Sebagai politisi Partai Demokrat, Yudha menegaskan bahwa Komisi I DPRD Tual memiliki komitmen penuh untuk mengawasi proses hukum agar tidak menyimpang dari aturan yang berlaku.
“Komisi I DPRD akan terus mengawal dan mendorong adanya kepastian hukum melalui fungsi pengawasan, sehingga proses penanganan perkara ini berjalan objektif, transparan, dan sesuai peraturan perundang-undangan,” ujarnya.
Ia menilai, dugaan tindakan kekerasan yang dilakukan oknum aparat tersebut telah melampaui batas kewajaran dan bertentangan dengan nilai-nilai kemanusiaan.
“Negara memberikan mandat dan seragam kepada aparat untuk melindungi masyarakat, bukan untuk merenggut nyawa warga sipil,” tegasnya.
Yudha juga berharap kasus ini menjadi peringatan bagi seluruh Aparat Penegak Hukum agar selalu mengedepankan pendekatan humanis dalam menjalankan tugas serta menghindari sikap arogan terhadap masyarakat.

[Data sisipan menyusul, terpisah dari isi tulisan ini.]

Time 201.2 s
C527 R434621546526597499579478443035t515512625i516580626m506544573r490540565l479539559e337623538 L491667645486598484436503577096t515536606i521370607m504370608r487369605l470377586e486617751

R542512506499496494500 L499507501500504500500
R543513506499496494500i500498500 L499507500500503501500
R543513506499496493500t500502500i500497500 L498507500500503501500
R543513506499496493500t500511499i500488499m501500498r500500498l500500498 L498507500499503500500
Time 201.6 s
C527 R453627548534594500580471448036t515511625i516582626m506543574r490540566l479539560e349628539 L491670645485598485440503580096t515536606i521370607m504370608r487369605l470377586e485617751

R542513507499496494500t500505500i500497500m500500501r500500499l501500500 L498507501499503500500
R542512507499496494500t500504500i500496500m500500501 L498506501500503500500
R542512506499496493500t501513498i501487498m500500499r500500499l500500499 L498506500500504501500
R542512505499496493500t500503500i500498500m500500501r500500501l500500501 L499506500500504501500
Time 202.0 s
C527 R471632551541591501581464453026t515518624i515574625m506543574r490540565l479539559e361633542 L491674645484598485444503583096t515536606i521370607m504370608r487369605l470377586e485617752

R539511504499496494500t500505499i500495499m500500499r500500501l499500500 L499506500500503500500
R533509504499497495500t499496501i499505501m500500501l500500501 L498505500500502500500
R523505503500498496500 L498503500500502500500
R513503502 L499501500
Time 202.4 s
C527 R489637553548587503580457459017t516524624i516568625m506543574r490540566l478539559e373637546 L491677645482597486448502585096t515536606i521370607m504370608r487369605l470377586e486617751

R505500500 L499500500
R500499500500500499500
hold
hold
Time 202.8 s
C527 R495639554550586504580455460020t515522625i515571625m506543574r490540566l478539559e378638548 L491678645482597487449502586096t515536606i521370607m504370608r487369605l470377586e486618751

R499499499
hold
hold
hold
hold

“Semoga peristiwa ini menjadi pembelajaran bagi aparat agar tetap menjunjung sikap profesional dan tidak bertindak sewenang-wenang,” katanya.
Selain itu, ia mengapresiasi perhatian luas dari berbagai elemen masyarakat, termasuk akademisi, praktisi hukum, dan aktivis, yang turut mengawal kasus ini melalui pernyataan dan surat terbuka kepada Pemerintah Kota serta DPRD Tual.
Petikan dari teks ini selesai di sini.